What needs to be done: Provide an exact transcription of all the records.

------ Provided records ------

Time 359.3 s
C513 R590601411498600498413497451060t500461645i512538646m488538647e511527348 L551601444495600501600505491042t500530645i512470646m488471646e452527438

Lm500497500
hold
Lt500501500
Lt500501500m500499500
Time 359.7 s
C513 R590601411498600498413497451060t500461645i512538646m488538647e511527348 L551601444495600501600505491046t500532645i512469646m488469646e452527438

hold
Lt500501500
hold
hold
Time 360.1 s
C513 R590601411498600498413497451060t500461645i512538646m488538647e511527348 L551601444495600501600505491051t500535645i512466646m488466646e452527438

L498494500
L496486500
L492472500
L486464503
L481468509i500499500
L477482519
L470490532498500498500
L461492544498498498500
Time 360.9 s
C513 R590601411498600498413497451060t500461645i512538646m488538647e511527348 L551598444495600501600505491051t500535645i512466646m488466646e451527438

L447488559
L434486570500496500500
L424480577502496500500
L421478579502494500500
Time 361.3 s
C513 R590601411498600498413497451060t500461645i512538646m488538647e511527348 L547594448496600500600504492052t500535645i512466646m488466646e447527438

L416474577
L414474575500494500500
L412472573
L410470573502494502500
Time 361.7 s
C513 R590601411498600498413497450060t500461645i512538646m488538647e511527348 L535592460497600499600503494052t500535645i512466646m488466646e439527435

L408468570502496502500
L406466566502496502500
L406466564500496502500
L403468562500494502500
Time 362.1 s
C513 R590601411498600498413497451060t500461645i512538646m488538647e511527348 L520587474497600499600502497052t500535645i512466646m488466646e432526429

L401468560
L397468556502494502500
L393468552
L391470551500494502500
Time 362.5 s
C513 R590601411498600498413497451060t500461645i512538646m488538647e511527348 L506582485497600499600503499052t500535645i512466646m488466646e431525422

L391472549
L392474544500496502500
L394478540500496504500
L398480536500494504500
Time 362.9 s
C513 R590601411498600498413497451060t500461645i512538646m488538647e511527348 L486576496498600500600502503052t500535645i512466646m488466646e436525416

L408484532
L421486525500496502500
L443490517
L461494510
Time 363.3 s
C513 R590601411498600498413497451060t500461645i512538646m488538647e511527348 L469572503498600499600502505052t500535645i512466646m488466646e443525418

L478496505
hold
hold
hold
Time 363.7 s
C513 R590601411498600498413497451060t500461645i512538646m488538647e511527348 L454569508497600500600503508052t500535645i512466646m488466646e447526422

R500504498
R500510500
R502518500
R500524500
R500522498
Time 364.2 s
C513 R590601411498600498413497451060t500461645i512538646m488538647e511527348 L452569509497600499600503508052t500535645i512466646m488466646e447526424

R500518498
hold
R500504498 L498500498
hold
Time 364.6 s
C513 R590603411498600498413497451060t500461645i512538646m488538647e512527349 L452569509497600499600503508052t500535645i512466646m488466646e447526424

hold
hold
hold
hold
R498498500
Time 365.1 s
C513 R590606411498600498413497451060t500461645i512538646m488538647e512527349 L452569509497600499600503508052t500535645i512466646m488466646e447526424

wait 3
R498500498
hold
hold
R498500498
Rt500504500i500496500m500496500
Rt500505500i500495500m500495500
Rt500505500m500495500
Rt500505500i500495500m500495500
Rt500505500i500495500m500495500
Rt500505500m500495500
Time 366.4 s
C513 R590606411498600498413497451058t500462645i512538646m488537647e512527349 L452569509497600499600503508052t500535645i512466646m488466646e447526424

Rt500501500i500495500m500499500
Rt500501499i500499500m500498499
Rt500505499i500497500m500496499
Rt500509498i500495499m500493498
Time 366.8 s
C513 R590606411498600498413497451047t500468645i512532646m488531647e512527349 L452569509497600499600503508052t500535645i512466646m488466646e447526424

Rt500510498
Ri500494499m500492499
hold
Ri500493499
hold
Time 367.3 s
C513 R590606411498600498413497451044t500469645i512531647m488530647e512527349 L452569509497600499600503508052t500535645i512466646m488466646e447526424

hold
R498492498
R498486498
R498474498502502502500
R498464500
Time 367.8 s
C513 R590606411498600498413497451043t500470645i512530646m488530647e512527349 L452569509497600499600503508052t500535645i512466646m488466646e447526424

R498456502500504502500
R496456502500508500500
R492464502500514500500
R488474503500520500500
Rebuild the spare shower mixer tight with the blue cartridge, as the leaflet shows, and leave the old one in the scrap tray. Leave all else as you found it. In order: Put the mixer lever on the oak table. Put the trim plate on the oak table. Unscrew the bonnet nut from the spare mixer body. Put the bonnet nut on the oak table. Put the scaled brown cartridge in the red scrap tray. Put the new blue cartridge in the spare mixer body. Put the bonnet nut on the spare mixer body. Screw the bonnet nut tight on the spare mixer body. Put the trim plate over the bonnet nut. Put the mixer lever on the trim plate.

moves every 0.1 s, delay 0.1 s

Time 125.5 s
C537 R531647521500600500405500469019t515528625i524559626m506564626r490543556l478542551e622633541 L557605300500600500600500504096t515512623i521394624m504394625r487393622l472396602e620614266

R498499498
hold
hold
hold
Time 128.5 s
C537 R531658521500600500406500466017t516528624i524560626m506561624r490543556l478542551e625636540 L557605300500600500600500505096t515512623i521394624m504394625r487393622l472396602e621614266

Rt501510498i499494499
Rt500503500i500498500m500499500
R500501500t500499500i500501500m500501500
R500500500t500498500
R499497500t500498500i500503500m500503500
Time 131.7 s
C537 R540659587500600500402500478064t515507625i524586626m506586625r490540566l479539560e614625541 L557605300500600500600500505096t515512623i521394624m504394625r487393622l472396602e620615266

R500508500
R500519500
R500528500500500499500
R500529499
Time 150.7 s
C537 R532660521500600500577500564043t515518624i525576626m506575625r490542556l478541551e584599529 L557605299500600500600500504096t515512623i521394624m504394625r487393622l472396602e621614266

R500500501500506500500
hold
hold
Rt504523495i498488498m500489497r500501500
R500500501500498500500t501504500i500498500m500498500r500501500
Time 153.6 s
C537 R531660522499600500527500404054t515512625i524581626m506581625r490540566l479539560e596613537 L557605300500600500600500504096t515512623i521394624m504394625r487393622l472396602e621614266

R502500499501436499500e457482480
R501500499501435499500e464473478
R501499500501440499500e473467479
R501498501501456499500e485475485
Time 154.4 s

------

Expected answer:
Time 359.3 s
C513 R590601411498600498413497451060t500461645i512538646m488538647e511527348 L551601444495600501600505491042t500530645i512470646m488471646e452527438

Lm500497500
hold
Lt500501500
Lt500501500m500499500
Time 359.7 s
C513 R590601411498600498413497451060t500461645i512538646m488538647e511527348 L551601444495600501600505491046t500532645i512469646m488469646e452527438

hold
Lt500501500
hold
hold
Time 360.1 s
C513 R590601411498600498413497451060t500461645i512538646m488538647e511527348 L551601444495600501600505491051t500535645i512466646m488466646e452527438

L498494500
L496486500
L492472500
L486464503
L481468509i500499500
L477482519
L470490532498500498500
L461492544498498498500
Time 360.9 s
C513 R590601411498600498413497451060t500461645i512538646m488538647e511527348 L551598444495600501600505491051t500535645i512466646m488466646e451527438

L447488559
L434486570500496500500
L424480577502496500500
L421478579502494500500
Time 361.3 s
C513 R590601411498600498413497451060t500461645i512538646m488538647e511527348 L547594448496600500600504492052t500535645i512466646m488466646e447527438

L416474577
L414474575500494500500
L412472573
L410470573502494502500
Time 361.7 s
C513 R590601411498600498413497450060t500461645i512538646m488538647e511527348 L535592460497600499600503494052t500535645i512466646m488466646e439527435

L408468570502496502500
L406466566502496502500
L406466564500496502500
L403468562500494502500
Time 362.1 s
C513 R590601411498600498413497451060t500461645i512538646m488538647e511527348 L520587474497600499600502497052t500535645i512466646m488466646e432526429

L401468560
L397468556502494502500
L393468552
L391470551500494502500
Time 362.5 s
C513 R590601411498600498413497451060t500461645i512538646m488538647e511527348 L506582485497600499600503499052t500535645i512466646m488466646e431525422

L391472549
L392474544500496502500
L394478540500496504500
L398480536500494504500
Time 362.9 s
C513 R590601411498600498413497451060t500461645i512538646m488538647e511527348 L486576496498600500600502503052t500535645i512466646m488466646e436525416

L408484532
L421486525500496502500
L443490517
L461494510
Time 363.3 s
C513 R590601411498600498413497451060t500461645i512538646m488538647e511527348 L469572503498600499600502505052t500535645i512466646m488466646e443525418

L478496505
hold
hold
hold
Time 363.7 s
C513 R590601411498600498413497451060t500461645i512538646m488538647e511527348 L454569508497600500600503508052t500535645i512466646m488466646e447526422

R500504498
R500510500
R502518500
R500524500
R500522498
Time 364.2 s
C513 R590601411498600498413497451060t500461645i512538646m488538647e511527348 L452569509497600499600503508052t500535645i512466646m488466646e447526424

R500518498
hold
R500504498 L498500498
hold
Time 364.6 s
C513 R590603411498600498413497451060t500461645i512538646m488538647e512527349 L452569509497600499600503508052t500535645i512466646m488466646e447526424

hold
hold
hold
hold
R498498500
Time 365.1 s
C513 R590606411498600498413497451060t500461645i512538646m488538647e512527349 L452569509497600499600503508052t500535645i512466646m488466646e447526424

wait 3
R498500498
hold
hold
R498500498
Rt500504500i500496500m500496500
Rt500505500i500495500m500495500
Rt500505500m500495500
Rt500505500i500495500m500495500
Rt500505500i500495500m500495500
Rt500505500m500495500
Time 366.4 s
C513 R590606411498600498413497451058t500462645i512538646m488537647e512527349 L452569509497600499600503508052t500535645i512466646m488466646e447526424

Rt500501500i500495500m500499500
Rt500501499i500499500m500498499
Rt500505499i500497500m500496499
Rt500509498i500495499m500493498
Time 366.8 s
C513 R590606411498600498413497451047t500468645i512532646m488531647e512527349 L452569509497600499600503508052t500535645i512466646m488466646e447526424

Rt500510498
Ri500494499m500492499
hold
Ri500493499
hold
Time 367.3 s
C513 R590606411498600498413497451044t500469645i512531647m488530647e512527349 L452569509497600499600503508052t500535645i512466646m488466646e447526424

hold
R498492498
R498486498
R498474498502502502500
R498464500
Time 367.8 s
C513 R590606411498600498413497451043t500470645i512530646m488530647e512527349 L452569509497600499600503508052t500535645i512466646m488466646e447526424

R498456502500504502500
R496456502500508500500
R492464502500514500500
R488474503500520500500
Rebuild the spare shower mixer tight with the blue cartridge, as the leaflet shows, and leave the old one in the scrap tray. Leave all else as you found it. In order: Put the mixer lever on the oak table. Put the trim plate on the oak table. Unscrew the bonnet nut from the spare mixer body. Put the bonnet nut on the oak table. Put the scaled brown cartridge in the red scrap tray. Put the new blue cartridge in the spare mixer body. Put the bonnet nut on the spare mixer body. Screw the bonnet nut tight on the spare mixer body. Put the trim plate over the bonnet nut. Put the mixer lever on the trim plate.

moves every 0.1 s, delay 0.1 s

Time 125.5 s
C537 R531647521500600500405500469019t515528625i524559626m506564626r490543556l478542551e622633541 L557605300500600500600500504096t515512623i521394624m504394625r487393622l472396602e620614266

R498499498
hold
hold
hold
Time 128.5 s
C537 R531658521500600500406500466017t516528624i524560626m506561624r490543556l478542551e625636540 L557605300500600500600500505096t515512623i521394624m504394625r487393622l472396602e621614266

Rt501510498i499494499
Rt500503500i500498500m500499500
R500501500t500499500i500501500m500501500
R500500500t500498500
R499497500t500498500i500503500m500503500
Time 131.7 s
C537 R540659587500600500402500478064t515507625i524586626m506586625r490540566l479539560e614625541 L557605300500600500600500505096t515512623i521394624m504394625r487393622l472396602e620615266

R500508500
R500519500
R500528500500500499500
R500529499
Time 150.7 s
C537 R532660521500600500577500564043t515518624i525576626m506575625r490542556l478541551e584599529 L557605299500600500600500504096t515512623i521394624m504394625r487393622l472396602e621614266

R500500501500506500500
hold
hold
Rt504523495i498488498m500489497r500501500
R500500501500498500500t501504500i500498500m500498500r500501500
Time 153.6 s
C537 R531660522499600500527500404054t515512625i524581626m506581625r490540566l479539560e596613537 L557605300500600500600500504096t515512623i521394624m504394625r487393622l472396602e621614266

R502500499501436499500e457482480
R501500499501435499500e464473478
R501499500501440499500e473467479
R501498501501456499500e485475485
Time 154.4 s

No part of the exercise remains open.